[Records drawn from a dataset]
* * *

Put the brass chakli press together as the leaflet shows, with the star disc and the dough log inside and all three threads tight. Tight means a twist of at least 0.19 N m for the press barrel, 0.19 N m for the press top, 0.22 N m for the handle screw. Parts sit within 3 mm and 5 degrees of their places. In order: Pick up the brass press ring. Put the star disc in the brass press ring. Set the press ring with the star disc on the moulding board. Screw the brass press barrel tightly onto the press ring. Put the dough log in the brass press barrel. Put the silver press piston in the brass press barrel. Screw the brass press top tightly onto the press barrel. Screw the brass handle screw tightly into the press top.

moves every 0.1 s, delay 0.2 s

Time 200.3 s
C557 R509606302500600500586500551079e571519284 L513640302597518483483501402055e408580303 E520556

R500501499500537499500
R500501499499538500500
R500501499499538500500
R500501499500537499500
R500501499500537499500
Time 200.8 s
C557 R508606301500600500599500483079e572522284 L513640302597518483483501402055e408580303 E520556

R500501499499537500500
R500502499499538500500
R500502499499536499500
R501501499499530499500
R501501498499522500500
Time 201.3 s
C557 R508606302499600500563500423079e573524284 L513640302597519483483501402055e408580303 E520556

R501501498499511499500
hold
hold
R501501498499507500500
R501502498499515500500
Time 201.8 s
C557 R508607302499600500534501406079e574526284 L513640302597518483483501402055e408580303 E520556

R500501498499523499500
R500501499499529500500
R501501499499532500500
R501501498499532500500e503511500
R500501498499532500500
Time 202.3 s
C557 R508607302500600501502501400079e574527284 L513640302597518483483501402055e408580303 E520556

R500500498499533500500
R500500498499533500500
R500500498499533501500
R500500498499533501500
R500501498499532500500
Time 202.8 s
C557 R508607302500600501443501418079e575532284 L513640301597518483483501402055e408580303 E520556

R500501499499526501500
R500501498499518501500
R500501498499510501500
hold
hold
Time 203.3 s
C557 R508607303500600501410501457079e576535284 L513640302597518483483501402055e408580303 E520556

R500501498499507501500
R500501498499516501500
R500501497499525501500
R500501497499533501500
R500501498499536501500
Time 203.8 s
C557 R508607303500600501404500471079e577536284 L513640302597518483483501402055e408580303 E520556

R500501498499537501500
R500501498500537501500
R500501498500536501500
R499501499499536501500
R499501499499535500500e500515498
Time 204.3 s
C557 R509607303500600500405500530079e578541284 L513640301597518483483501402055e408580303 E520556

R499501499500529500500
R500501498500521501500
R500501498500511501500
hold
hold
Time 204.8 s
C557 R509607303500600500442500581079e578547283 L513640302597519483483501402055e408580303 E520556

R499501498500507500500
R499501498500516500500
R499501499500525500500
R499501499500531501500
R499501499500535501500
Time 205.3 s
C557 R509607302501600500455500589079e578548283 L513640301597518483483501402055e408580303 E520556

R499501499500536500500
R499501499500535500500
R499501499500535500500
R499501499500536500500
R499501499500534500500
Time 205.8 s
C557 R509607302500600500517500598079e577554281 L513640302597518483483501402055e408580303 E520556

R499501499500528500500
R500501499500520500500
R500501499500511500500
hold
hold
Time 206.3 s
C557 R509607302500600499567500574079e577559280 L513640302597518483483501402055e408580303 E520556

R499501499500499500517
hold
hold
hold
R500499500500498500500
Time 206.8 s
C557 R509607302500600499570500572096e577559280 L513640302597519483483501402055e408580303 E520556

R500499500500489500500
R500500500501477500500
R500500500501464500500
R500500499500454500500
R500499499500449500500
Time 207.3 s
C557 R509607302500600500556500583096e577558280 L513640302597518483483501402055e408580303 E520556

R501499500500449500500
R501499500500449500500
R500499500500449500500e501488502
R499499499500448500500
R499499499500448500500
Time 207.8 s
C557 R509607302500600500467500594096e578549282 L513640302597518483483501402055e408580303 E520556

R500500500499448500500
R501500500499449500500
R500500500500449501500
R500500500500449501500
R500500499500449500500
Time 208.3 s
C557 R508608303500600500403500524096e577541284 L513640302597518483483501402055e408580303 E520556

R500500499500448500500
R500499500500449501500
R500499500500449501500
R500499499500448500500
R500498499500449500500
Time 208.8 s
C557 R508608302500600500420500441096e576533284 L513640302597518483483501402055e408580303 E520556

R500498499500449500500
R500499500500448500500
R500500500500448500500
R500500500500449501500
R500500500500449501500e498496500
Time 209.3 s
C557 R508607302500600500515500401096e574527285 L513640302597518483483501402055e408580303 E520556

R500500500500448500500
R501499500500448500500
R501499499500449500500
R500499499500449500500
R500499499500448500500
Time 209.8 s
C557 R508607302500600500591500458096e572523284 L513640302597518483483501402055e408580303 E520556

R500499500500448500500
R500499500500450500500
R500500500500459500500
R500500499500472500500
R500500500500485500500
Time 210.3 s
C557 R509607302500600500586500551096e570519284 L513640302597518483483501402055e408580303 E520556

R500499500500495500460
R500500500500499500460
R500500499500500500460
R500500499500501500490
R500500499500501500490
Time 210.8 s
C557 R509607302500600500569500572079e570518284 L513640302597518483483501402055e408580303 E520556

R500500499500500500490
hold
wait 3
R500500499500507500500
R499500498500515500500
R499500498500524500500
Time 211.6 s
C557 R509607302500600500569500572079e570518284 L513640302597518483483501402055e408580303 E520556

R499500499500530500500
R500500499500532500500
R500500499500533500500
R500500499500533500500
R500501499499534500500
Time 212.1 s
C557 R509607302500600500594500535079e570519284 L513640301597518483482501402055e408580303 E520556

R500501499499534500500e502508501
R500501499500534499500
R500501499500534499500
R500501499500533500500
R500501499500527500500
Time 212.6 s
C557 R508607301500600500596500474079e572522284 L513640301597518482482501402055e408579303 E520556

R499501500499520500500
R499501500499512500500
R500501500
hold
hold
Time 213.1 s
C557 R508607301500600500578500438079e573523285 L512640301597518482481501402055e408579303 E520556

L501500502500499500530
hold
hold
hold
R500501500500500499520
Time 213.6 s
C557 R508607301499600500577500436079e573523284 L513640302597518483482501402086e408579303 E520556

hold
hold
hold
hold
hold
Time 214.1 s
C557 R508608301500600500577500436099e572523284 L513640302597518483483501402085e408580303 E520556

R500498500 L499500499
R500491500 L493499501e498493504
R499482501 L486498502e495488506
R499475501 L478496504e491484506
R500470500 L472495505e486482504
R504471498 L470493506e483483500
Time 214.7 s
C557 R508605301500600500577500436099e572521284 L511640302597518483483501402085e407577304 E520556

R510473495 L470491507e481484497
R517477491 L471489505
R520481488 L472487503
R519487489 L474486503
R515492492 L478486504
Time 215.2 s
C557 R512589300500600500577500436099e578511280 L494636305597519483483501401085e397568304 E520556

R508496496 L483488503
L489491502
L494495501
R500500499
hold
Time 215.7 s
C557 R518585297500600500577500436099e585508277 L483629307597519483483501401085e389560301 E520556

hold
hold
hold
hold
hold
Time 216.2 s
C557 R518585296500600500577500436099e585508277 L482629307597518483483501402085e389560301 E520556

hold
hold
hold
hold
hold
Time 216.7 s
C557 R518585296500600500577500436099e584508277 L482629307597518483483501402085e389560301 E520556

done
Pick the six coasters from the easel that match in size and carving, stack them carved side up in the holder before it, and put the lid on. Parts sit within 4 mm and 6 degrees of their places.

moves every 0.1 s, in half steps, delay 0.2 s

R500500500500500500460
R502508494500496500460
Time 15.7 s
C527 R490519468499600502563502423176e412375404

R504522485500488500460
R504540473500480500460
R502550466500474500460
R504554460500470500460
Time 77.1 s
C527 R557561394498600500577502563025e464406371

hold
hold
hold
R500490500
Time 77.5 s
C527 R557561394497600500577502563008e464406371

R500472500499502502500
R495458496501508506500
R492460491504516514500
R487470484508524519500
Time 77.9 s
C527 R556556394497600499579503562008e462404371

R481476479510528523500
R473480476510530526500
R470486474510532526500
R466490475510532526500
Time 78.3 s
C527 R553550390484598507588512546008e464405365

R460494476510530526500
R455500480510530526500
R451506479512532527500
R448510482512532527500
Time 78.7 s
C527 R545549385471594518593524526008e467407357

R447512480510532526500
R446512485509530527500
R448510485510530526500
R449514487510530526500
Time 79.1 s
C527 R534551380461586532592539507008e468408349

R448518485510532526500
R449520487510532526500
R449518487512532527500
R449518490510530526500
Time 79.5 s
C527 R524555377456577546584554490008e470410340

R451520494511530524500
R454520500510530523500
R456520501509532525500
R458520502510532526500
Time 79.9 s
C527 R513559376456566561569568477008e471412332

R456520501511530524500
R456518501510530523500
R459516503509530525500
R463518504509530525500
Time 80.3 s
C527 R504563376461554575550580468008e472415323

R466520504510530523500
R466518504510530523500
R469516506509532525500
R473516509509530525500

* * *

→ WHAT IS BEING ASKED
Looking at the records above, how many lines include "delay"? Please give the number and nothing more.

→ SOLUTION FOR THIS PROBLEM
2